As a sport, offshore racing has suffered through decades of politics and power plays. And for competitors and fans, that’s been a shame because in its finest moments the sport delivers great action, at least if big boats running fast on the water is your thing. But with a steadily contracting event schedule during the past few years, Super Boat International, one of the sport’s premiere and longest-standing producers of events that include the coveted annual offshore world championships in Key West, Fla., has seen racer participation and fan interest decline.
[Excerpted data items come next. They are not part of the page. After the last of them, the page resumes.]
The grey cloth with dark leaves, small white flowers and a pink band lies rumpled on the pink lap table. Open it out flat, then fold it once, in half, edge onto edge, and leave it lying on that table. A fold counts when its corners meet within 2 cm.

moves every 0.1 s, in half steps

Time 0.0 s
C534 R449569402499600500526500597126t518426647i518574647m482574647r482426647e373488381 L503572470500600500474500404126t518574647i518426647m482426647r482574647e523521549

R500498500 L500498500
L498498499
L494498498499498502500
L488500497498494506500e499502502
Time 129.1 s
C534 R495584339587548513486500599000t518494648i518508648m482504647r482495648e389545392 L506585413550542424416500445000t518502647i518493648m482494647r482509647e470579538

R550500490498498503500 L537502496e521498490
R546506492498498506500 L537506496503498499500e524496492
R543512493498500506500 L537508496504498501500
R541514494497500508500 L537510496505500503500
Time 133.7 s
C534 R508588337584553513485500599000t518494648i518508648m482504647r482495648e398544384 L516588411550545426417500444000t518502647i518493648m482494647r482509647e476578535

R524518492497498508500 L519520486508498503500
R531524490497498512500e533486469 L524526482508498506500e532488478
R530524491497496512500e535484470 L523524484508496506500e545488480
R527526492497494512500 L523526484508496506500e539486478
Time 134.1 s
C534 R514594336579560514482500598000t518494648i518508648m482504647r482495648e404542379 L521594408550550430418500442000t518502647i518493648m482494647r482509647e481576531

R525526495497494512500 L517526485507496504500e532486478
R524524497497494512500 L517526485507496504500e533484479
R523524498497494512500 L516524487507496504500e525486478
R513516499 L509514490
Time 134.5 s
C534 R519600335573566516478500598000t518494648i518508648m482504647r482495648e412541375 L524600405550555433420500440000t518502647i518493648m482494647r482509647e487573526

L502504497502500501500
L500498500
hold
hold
Meanwhile, the Offshore Powerboat Association, a New Jersey-based outfit that runs under the American Power Boat Association umbrella, has remained solid with its own boat and event counts. In fact, the organization has added races—and attracted racers—during the past few years.
But where OPA captured the grassroots racer crowd, SBI attracted the top teams in the premiere classes, though there always was some crossover. The well-known Miss GEICO team, for example, competed on both circuits, albeit with zero competition in the OPA ranks. The same could be said for AHM Motorsports and other Super Cat-class teams that competed in OPA races, whereas they faced competitive five- to seven-boat fleets on the SBI circuit.
With the six-race APBA Championship Series, which kicks off May 17-19 in Cocoa Beach, Fla., with venues as far south as Sarasota, Fla., and as far north as St. Clair, Michigan, organizers from the Offshore Powerboat Association and Powerboat P1 organization are hoping to change that. In addition to online Livestream, the co-organizers reportedly have inked post-event television for coverage for all six events. And they already have series-long commitments from teams in various classes such as Miss GEICO, the Dubai-based Victory team, the 2018 SBI Superboat-class world champion WHM Motorsports team, the 2016-2018 SBI Superboat-class world champion Performance Boat Center team.
If commitments from teams running in the Super Vee Lite and Super Stock come through, each of those thriving, fan-favorite classes could have six to 10 boats at every race.
“We’ve been getting a great response,” said Azam Rangoonwala, chief executive officer of Powerboat P1, which has produced SuperStock, single-engine V-bottom-class racing in the United States for the past six years. “Everyone wants to race in something consistent. Some racers might not have be able to make all six races—OPA has a lot of racers who won’t—but I think everyone just wants to race. And we are making a platform where everyone can race.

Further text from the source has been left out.